Assémian Moularé

No. 3 – JL Bourg
- Position: Point guard / shooting guard
- League: LNB Élite EuroCup

Personal information
- Born: 21 January 2003 (age 23) Paris, France
- Listed height: 6 ft 0 in (1.83 m)
- Listed weight: 195 lb (88 kg)

Career information
- Playing career: 2020–present

Career history
- 2020–2022: Metropolitans 92
- 2022–2025: Vichy-Clermont
- 2025–present: JL Bourg

Career highlights
- EuroCup champion (2026);

= Assémian Moularé =

Ivorian-French basketball player (born 2003)

Assémian Moularé (born 21 January 2003) is an Ivorian-French professional basketball player for JL Bourg of the LNB Pro A and the EuroCup. Born in France, he represents Ivory Coast internationally.

==Professional career==

===Metropolitans 92 (2020–2022)===
In the 2020–21 season, Moularé gained his first professional experience with the Metropolitans 92 senior team in the LNB Pro A, receiving limited playing time in three games. He made his professional debut on 19 December 2020, recording one assist and one rebound in two minutes of play during a win over Boulazac Basket Dordogne. Moularé also played for the team's club in LNB Espoirs, the French under-21 league, and averaged 13.5 points, 3.1 assists, and 3.3 rebounds per game.

In 12 league games in 2021–22, Moularé averaged 1.1 points per contest in his limited role. He played in seven EuroCup games as well, averaging 1.9 points, while helping the team reach the quarterfinals. Additionally, Moularé averaged 12.5 points, 4.6 assists, and 4.4 rebounds in his final year of LNB Espoirs competition.

===Vichy-Clermont (2022–2025)===
On 21 June 2022, Moularé signed with Vichy-Clermont of the second-tier LNB Pro B on a two-year deal – his first professional contract.

Moularé entered his name into the 2023 NBA draft.
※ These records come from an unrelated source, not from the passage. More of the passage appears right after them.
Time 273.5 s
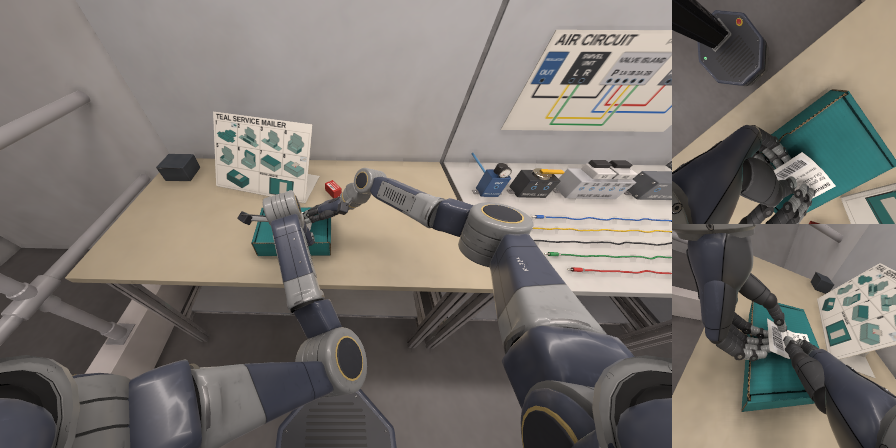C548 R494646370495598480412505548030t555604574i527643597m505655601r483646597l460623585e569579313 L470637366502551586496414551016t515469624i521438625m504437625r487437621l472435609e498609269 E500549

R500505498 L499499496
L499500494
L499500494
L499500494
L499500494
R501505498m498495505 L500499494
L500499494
===JL Bourg (2025–present)===
On April 23, 2025, he signed a three-year contract with JL Bourg of the LNB Pro A, joining the team after the season ended.

==National team career==

===Junior national team===
Moularé represented the Ivory Coast for the first time by playing for the Ivory Coast men's national under-16 basketball team at the 2019 FIBA Under-16 African Championship held in Cape Verde. He finished as the top scorer of the tournament, averaging 20.8 points, 5.8 rebounds, and 2.8 assists in five games. Ivory Coast finished in ninth place.
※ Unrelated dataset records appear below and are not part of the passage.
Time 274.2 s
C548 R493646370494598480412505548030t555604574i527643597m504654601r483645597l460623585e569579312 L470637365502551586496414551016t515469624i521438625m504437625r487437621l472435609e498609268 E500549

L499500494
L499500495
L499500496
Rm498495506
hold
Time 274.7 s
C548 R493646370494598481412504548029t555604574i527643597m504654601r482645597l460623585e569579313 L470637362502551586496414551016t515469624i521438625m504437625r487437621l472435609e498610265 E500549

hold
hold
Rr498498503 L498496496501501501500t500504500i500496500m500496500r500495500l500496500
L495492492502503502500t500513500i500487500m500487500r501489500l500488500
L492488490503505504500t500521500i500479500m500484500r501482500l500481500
===Senior national team===
Moularé made his debut for the senior national team in February 2021 during AfroBasket 2021 qualification. He appeared in three contests and averaged 3.3 points per game, including a 10-point performance against Equatorial Guinea. Ivory Coast finished the qualifying phase with an undefeated record. Moularé was named to Ivory Coast's preliminary squad for Afrobasket 2021, but was not selected to the final squad.

Moularé was called up for the first window of 2023 FIBA World Cup African qualifiers in November 2021; he was the youngest member of the squad. In their second game, Moularé recorded a game-high 20 points, seven rebounds, three assists, two steals, and one block in 19 minutes to lead his team to a 92–64 victory over the Central African Republic. Moularé was called up again ahead of the next window of qualifiers in July 2022. He was named the Man of the Match after recording 25 points, five rebounds, three assists, and one steal in a 75–73 victory over Angola. Moularé was chosen as Man of the Match again two games later as Ivory Coast defeated Guinea, 65–56, to finish first in their group and qualify to the next round.

In August 2023, Moularé was named to the 12-man roster for the 2023 FIBA Basketball World Cup.

==Personal life==
Moularé was born in Paris to a Ghanaian-Ivorian father and a Tunisian-Guadeloupean mother.